Aisin Gioro Puyi, último imperados chinês

Puyi: o homem que nasceu imperador e morreu como jardineiro

Uma das figuras mais polêmicas do cinema italiano, Bernardo Bertolucci criou para si uma reputação ambígua. Por um lado, seu senso artístico o elevava ao patamar de grandes cineastas da geração anterior, como Michelangelo Antonioni (1912–2007), Federico Fellini (1920–1993) e Pier Paolo Pasolini (1922–1975). Por outro, o tema central da sensualidade em seus filmes não era visto com bons olhos pela crítica.

O Último Tango em Paris, de 1972, com sua (infelizmente) famosa cena de abuso sexual, marcou negativamente a imagem do diretor por quinze anos. Porém tudo viria a mudar no fim de 1987, com a chegada de O Último Imperador.
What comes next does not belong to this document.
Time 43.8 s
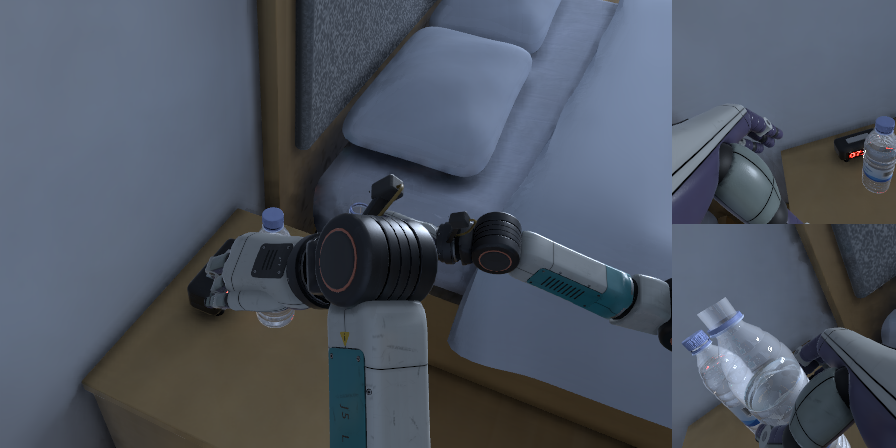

Esse longa biográfico representou o renascimento do cinema de Bertolucci, e seu impacto foi tal que na premiação do Oscar, a obra recebeu nove estatuetas, entre elas: Melhor Filme, Melhor Diretor, Melhor Roteiro Adaptado, Melhor Fotografia e Melhor Direção de Arte.

Cidade Proibida
Cidade Proibida

Apesar de ser o que poderíamos considerar um épico, O Último Imperador nos apresenta a figura de Aisin Gioro Puyi, o imperador que nada governa. Enquanto Lawrence da Arábia (1962), Coração Valente (1995) e Gladiador (2000) nos apresentam protagonistas heroicos, Puyi é o completo oposto: coroado imperador aos dois anos de idade e confinado dentro da Cidade Proibida, a história chinesa o relegou ao papel de líder simbólico.

A maior batalha de Puyi não é a de liderar o povo chinês, mas sim a de tentar encontrar propósito num país que passou por guerra civil e que, em breve, abraçaria o comunismo. A infância na Cidade Proibida o tornou um ser dependente, incapaz de lidar com questões cotidianas, e que foi convencido desde cedo de que seu papel na sociedade era o de liderança, por mais que não tenha aptidão para isso.

As quatro prisões de Puyi

Puyi na Cidade Proibida
Puyi na Cidade Proibida

É fácil notar que Puyi passou metade da vida tentando se libertar das prisões em que era colocado. A primeira prisão, a cidade imperial, oferecia a ele a ilusão de liberdade, porém ele não podia colocar os pés para fora da cidade, e os eunucos da corte acompanhavam todos os seus passos.

Com a guerra civil e, por consequência, a instauração do governo nacionalista, o imperador, agora adolescente, tornou-se uma figura inútil; sua existência servia apenas para manter a aparência das tradições chinesas. Isso não duraria muito tempo, e ao chegar à vida adulta, Puyi e toda a corte seriam expulsos da Cidade Proibida.

Na tentativa de se apegar a alguma forma de poder e manter seu status de nobreza, Puyi declara apoio à invasão japonesa da Manchúria. Assim nasce a terceira prisão do nosso protagonista: numa tentativa por parte dos japoneses de ter legitimidade na região, eles declaram Puyi imperador, mas mal sabe ele que será usado como marionete, não tendo poder real algum.

Com o fim da Segunda Guerra Mundial surge a quarta prisão, sendo esta literal. A China, agora comunista, acusa o antigo imperador de traição e o envia para a prisão, onde ele deve passar por um processo de “reeducação”. É na prisão que, finalmente, na meia-idade, Puyi começa a se transformar em um homem.

Foi na prisão que ele aprendeu a amarrar os sapatos. O homem que certa vez foi chamado de “Filho do Sol”, terminou sua vida como um simples jardineiro. Muitos poderiam pensar nisso como algo trágico, mas fica evidente que a prisão e o contato com o trabalho pesado foram libertadores para Puyi. Por mais contraditório que pareça, foi no cárcere que o “imperador menino” encontrou o caminho para a liberdade, e ao sair da prisão, pela primeira vez, ele pôde desfrutar da vida.